Inspired by these organizations, Pradhan, alongside Diana Li, the managing director of AAWAA, who organized the exhibition, decided to assemble the show around the concept of land, and how colonization, migration, and forced displacement shape API folks' relationship to the natural world. For example, Priya Kaur Handa, one of the featured artists in Sowing Agency, displayed two paintings and a mural inspired by the Indian farmers' protests. Handa is a child of Punjabi farmers; her bright, vivid paintings are deeply personal, presenting an homage to the leaders of the farmworker movement—mothers, grandmothers, and Sikh warriors known as the Nihang—who’ve risked their lives for decades to protect their land and family in the face of famine, drought, and harsh working conditions.  

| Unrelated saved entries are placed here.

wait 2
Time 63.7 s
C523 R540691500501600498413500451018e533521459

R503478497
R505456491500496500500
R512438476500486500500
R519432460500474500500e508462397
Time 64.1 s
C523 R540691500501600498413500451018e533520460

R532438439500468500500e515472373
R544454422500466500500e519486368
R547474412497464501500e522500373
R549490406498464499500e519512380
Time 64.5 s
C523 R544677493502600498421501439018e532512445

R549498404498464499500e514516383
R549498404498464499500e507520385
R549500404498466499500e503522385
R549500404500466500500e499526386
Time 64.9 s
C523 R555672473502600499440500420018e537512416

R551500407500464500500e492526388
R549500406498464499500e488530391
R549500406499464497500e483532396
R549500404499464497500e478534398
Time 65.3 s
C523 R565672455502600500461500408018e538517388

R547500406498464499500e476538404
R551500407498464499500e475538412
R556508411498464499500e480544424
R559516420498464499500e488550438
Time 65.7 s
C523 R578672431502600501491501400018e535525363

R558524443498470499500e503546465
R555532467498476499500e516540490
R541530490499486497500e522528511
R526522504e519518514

“Farming is definitely a part of me and where I come from,” Handa told Sierra. “I might not be a farmer, but I also know that I wouldn't be who I am today if it wasn't for them.” 

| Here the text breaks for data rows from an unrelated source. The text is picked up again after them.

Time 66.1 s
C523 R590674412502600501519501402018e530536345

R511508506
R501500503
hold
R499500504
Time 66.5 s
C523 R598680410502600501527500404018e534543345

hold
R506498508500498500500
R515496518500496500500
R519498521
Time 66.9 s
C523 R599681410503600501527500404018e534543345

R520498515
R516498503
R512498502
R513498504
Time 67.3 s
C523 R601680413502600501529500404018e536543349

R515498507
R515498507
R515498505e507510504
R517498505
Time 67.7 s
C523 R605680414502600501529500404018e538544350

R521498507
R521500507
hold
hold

"Bursting Out" | Image courtesy of the artist, Claire Lau

Claire Lau with paintings from her collections "Banyan Trees" and "Hong Kong Cityscapes" | Image courtesy of the artist, Claire Lau

Despite the political undertones to her paintings, Handa does not see her artwork as directly part of the broader environmental justice movement. She credits instead the political organizers actively fighting in the streets to change our political and economic system. She does, however, see her work as a byproduct of it—a platform to process feelings of disillusion over the declining state of the earth. Her love for nature, inspired by childhood memories of growing flowers in her family’s yard and the significant role herbal and plant medicine plays in her wellness practices, bleeds throughout her politics and creative work, especially in her murals, which are often collaborative community projects that engage with land-sovereignty issues. 

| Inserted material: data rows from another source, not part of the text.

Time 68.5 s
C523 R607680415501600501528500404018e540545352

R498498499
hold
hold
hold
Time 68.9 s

“Sometimes it isn't as black and white as creating a canvas or a mural to engage with climate change,” Handa said. “Sometimes it's about using an artistic tool to get other people’s hands dirty so they can learn about another person's struggle and see why solidarity is necessary.”

Claire Lau, another artist featured in Sowing Agency, shares a similar sentiment. On display are plein air oil paintings from her “Banyan Trees” and “Hong Kong Cityscapes” collections, produced in Hong Kong, where she’s originally from. These collections were inspired by the contemporary state of the city’s built environment and its environmental conditions: a dense metropolis shrouded in a thick film of air pollution, whose lush, ecological landscapes are now construction grounds for luxury, high-rise apartments. Even though these paintings explore the environmental impact of urbanization and wealth inequality, Lau doesn’t classify her work as explicitly political. But as both a practicing artist and an organizer—she has campaigned for numerous local campaigns in San Francisco since 2016 and served as the Bay Area director of Bernie Sanders's 2020 presidential campaign—Lau is beginning to grapple with how she can marry her art with her activism.  

“There’s various levels of engagement with the climate crisis, from going out to fight for policy to simply connecting with nature,” Lau told Sierra. “But I’m still very concerned about it, and it does carry into who I am as a person and what I do with my art.”

Lau finds the act of painting outdoors healing, especially during this fraught political moment where Asian Americans are deemed a threat to the nation. “It’s been very mentally exhausting,” Lau said. “Painting outside has been really healing and refreshing. It reminds me that there is still beauty in this world.” 

While the goal of Sowing Agency is to amplify new ways of thinking and relating to the environmental justice movement, it’s ultimately a space for the Asian American community to seek comfort in one another. 

“Now more than ever, it's so important to have vibrant Asian American community spaces that remind people that their voices matter, that their perspectives matter, that their communities matter,” Pradhan said. “The feeling of being comfortable in space is something that has been taken away from so many people.” 

“Our hope with the show is that there’s a little bit more room for freedom.”